The fault here was Apple’s Migration Assistant, a tool to move your apps, files and settings from one Mac to another that I’d found so faultless in the past that in 2010 I touted it to Washington Post readers as “fantastically helpful.” I expected the same seamless experience this time, but after connecting my old iMac to my new M1 Mac mini via Ethernet (weirdly enough, Apple’s instructions only mentioned WiFi), launching Migration Assistant on each computer, having it add up all of the hundreds of gigabytes of data to be moved, and beginning that process… that progress stopped after about three hours without explanation.

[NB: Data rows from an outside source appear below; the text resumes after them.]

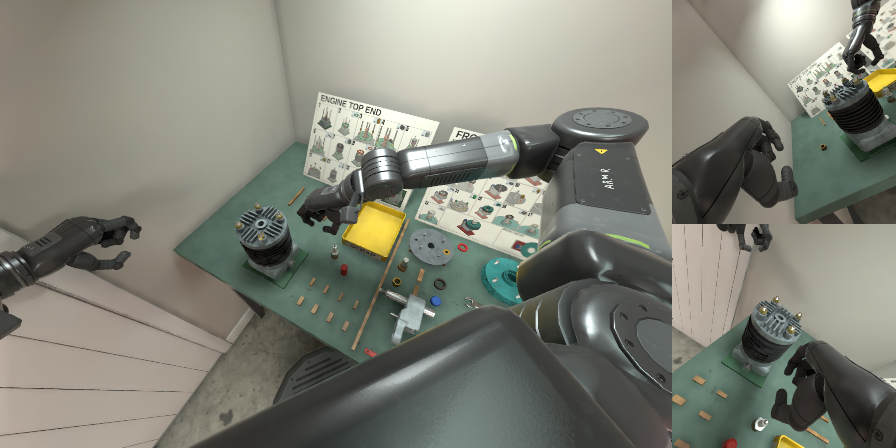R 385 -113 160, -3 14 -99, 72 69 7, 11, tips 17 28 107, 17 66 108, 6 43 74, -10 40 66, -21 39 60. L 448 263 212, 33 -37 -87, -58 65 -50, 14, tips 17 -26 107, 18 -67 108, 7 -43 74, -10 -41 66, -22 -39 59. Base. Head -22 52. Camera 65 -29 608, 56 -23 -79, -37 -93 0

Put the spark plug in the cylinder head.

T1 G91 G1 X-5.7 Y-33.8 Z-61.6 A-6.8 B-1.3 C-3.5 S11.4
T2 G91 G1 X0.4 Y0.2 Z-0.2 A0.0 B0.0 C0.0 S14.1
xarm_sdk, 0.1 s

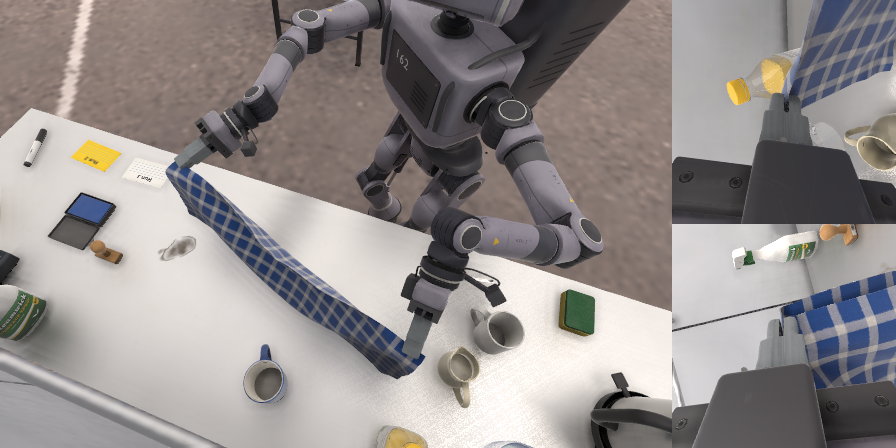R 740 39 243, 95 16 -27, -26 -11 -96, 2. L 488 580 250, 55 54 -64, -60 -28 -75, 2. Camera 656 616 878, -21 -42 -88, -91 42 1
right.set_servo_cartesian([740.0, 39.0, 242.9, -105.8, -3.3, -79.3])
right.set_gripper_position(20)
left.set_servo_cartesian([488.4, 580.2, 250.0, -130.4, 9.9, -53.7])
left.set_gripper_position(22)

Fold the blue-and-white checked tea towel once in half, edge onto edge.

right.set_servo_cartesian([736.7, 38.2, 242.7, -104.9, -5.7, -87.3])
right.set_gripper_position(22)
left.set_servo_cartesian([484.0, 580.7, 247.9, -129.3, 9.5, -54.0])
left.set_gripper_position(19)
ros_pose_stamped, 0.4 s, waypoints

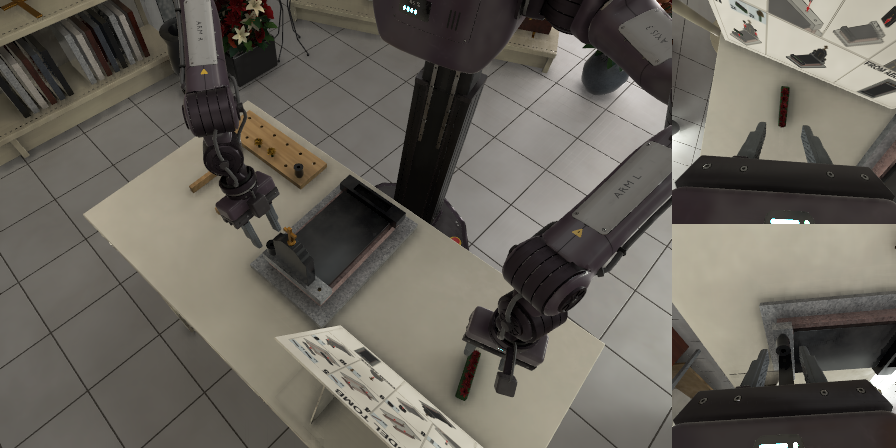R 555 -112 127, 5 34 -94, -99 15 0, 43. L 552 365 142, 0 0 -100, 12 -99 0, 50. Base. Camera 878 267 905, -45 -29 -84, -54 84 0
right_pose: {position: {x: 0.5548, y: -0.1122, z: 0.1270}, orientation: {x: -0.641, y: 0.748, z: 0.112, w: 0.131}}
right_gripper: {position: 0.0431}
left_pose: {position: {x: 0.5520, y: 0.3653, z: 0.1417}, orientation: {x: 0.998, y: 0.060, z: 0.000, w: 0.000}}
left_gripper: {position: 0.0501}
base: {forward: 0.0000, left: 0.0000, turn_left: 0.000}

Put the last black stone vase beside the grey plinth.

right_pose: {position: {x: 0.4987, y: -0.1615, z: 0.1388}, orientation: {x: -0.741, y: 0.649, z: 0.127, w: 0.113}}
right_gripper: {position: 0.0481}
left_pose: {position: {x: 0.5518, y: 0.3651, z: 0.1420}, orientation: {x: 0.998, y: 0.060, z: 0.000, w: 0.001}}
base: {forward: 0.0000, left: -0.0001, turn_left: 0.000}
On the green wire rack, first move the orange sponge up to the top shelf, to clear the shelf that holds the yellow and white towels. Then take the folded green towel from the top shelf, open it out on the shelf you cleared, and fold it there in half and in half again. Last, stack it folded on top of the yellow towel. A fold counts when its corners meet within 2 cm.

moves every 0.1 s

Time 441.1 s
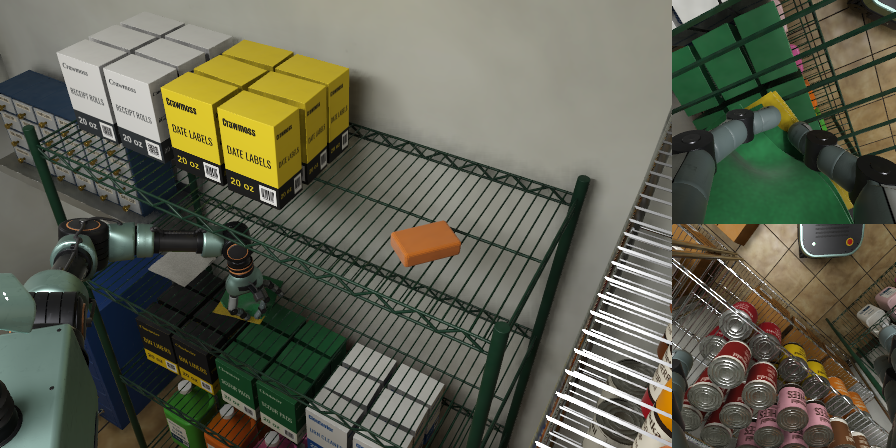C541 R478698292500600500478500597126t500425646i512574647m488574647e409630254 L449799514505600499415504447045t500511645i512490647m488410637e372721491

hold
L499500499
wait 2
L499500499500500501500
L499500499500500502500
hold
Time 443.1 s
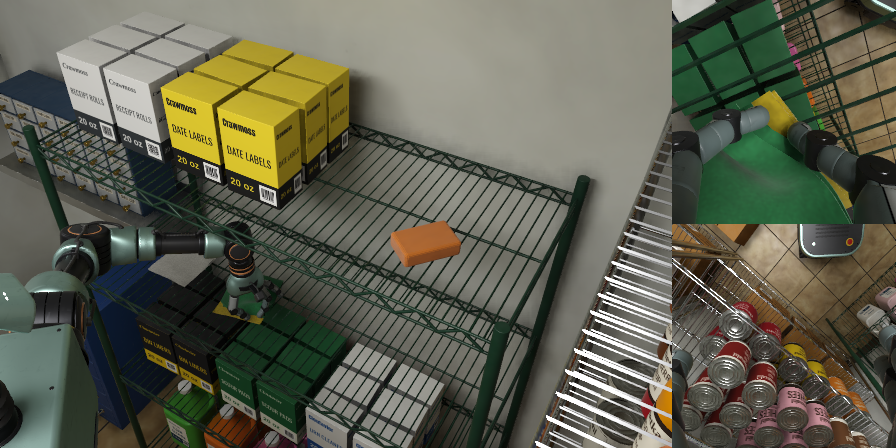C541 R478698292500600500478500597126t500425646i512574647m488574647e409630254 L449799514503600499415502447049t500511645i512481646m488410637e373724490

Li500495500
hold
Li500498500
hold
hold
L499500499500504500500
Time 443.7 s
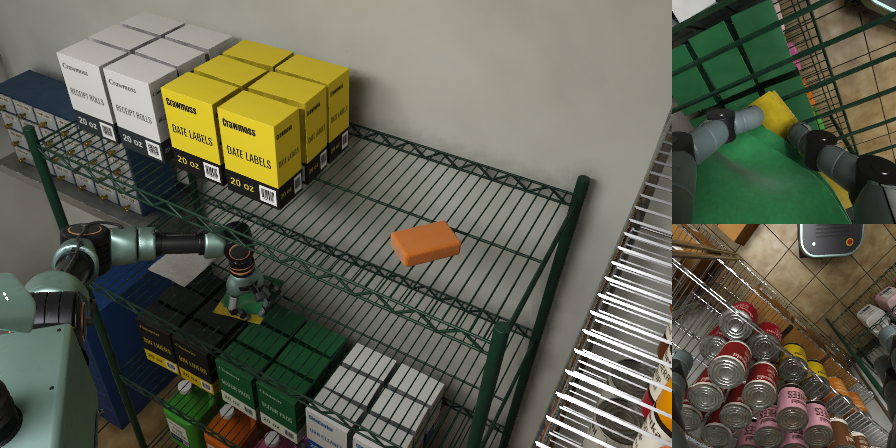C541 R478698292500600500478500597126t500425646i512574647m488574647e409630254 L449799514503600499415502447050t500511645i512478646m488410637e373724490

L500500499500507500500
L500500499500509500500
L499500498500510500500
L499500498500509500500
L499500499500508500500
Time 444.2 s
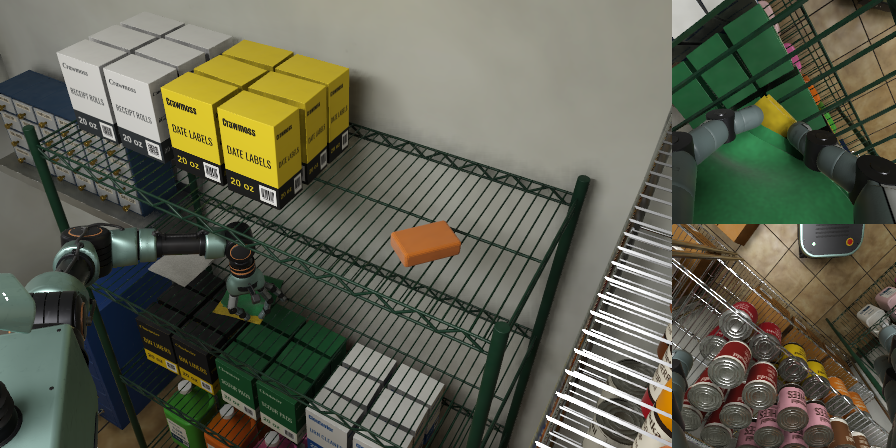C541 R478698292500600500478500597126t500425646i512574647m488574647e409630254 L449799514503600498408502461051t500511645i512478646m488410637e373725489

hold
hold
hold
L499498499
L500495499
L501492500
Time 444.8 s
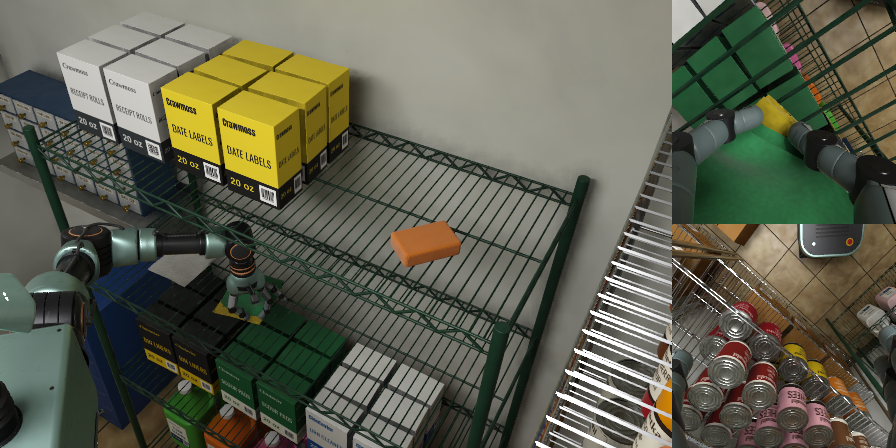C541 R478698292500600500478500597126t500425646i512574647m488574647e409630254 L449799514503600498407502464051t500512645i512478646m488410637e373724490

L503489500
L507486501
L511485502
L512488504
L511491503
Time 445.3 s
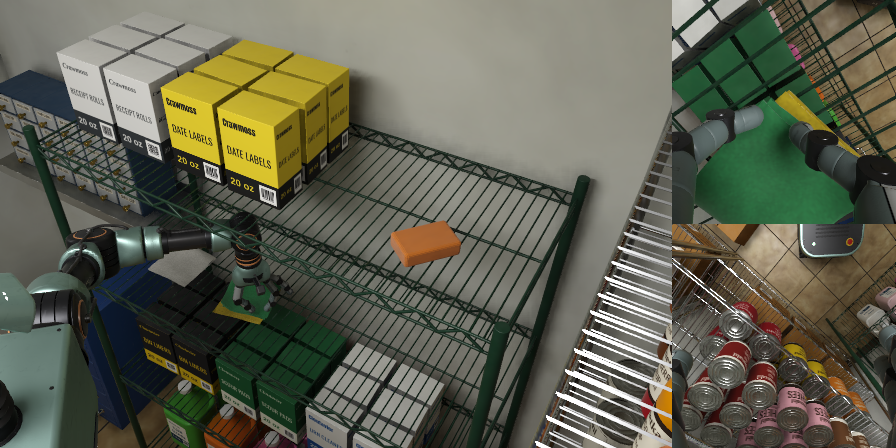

After further fruitless trial and error, I settled on plan B in Migration Assistant: Transferring my data from a Time Machine backup. After a strange wait for it to see the backup volume, Migration Assistant informed me that it was “Starting up…”

Two hours later, it was still “Starting up…”

Nine hours later: still “Starting up…”

(Memo to Apple: This is one fantastically uncommunicative app here. Can’t you hire some underemployed English majors to write more informative status messages for it?)

Then I remembered that Migration Assistant can also restore from a disk image. And that I could create a new clone of the old iMac’s SSD using the same tool I’d downloaded three years ago when I transplanted the SSD into that aging computer.

I launched Shirt Pocket’s SuperDuper for the first time since 2018, had it create a new disk image in a partition on my backup drive, and then plugged that drive into the new Mac mini. I set Migration Assistant to transfer from that, it once again added up all of the files to be moved. And this time, it not only started the job but finished it, rewarding me with a “Migration Complete” message the next morning.